In the wake of the recent National University of Singapore’s (“NUS”) peeping tom case, criminal lawyers and counsellors said that age is an important factor taken into account by the authorities when deciding to charge an offender.
The perpetrator, a chemical engineering student of the same university, received a 12-month conditional warning from the police for filming a female student showering in Eusoff Hall at the NUS. Conditional warning basically means that the perpetrator will not have a criminal record.
In an oral reply to parliamentary questions dated 6 May 2019, titled “Oral Reply to Parliamentary Questions on Sexual Harassment Incidents at Autonomous Universities, by Mr K Shanmugam, Minister for Home Affairs and Minister for Law”, a conditional warning means:
(i) offender has been put on notice,
(ii) he would know that the authorities have enough evidence and are prepared to press charges against him if he does not reform,
(iii) If he commits a fresh offence during this period, he would be liable to be prosecuted for both the current offence and the subsequent fresh or new offence, and
(iv) in other words, he is not let off the hook for the earlier offence, and he will pay for both.
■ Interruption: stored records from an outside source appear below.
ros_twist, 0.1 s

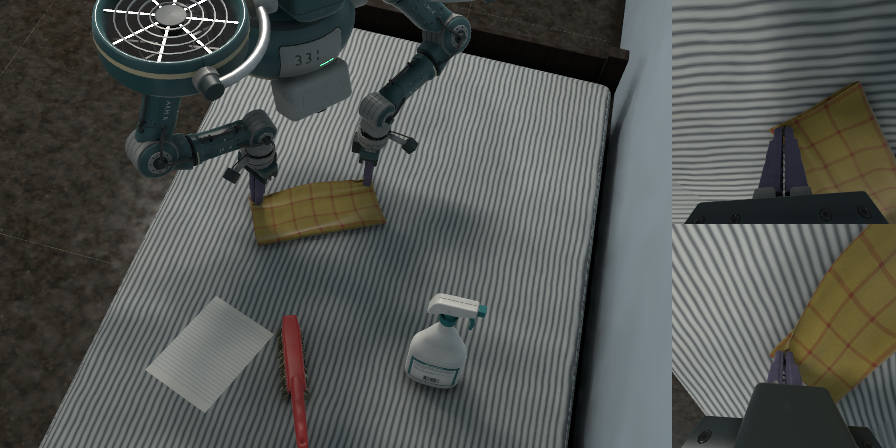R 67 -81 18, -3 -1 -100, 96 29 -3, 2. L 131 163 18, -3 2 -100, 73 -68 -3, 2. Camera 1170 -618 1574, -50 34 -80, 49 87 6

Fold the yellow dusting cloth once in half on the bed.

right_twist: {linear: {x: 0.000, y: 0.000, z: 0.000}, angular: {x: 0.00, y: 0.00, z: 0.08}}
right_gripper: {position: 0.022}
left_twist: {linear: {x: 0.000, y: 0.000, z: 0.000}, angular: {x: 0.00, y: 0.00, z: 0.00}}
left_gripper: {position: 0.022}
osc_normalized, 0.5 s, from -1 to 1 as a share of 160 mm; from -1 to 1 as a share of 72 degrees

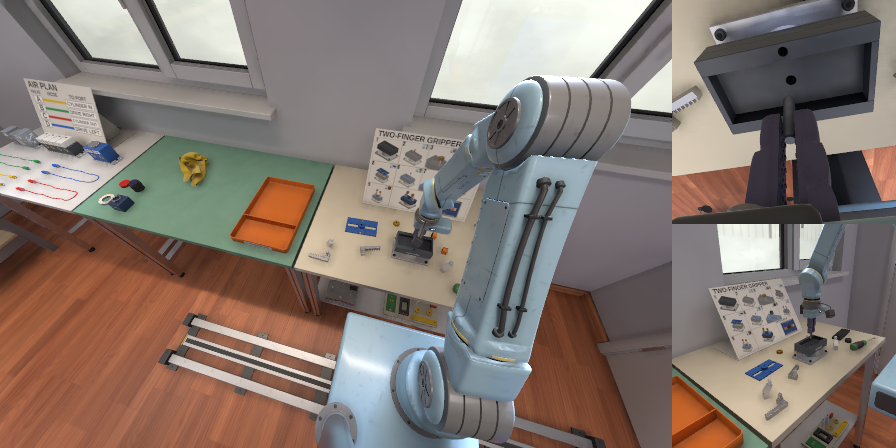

As the debate rages on online about whether the perpetrator in the NUS Peeping Tom case has been sufficiently dealt with, our lawyer Eugene Thuraisingam reminds us that there are four principles at play when determining an appropriate sentence for an offender: retribution; general deterrence – or deterring the public at large from committing offences; specific deterrence, which refers to deterring a particular individual; and rehabilitation.
As opposed to just peeping, which one may rightfully or wrongfully take the position is youthful folly, there is a certain degree of premeditation in using a phone to make a video recording.
What would be an appropriate outcome in a case like this is therefore not easy to say and is for society to grapple with and come to a consensus on.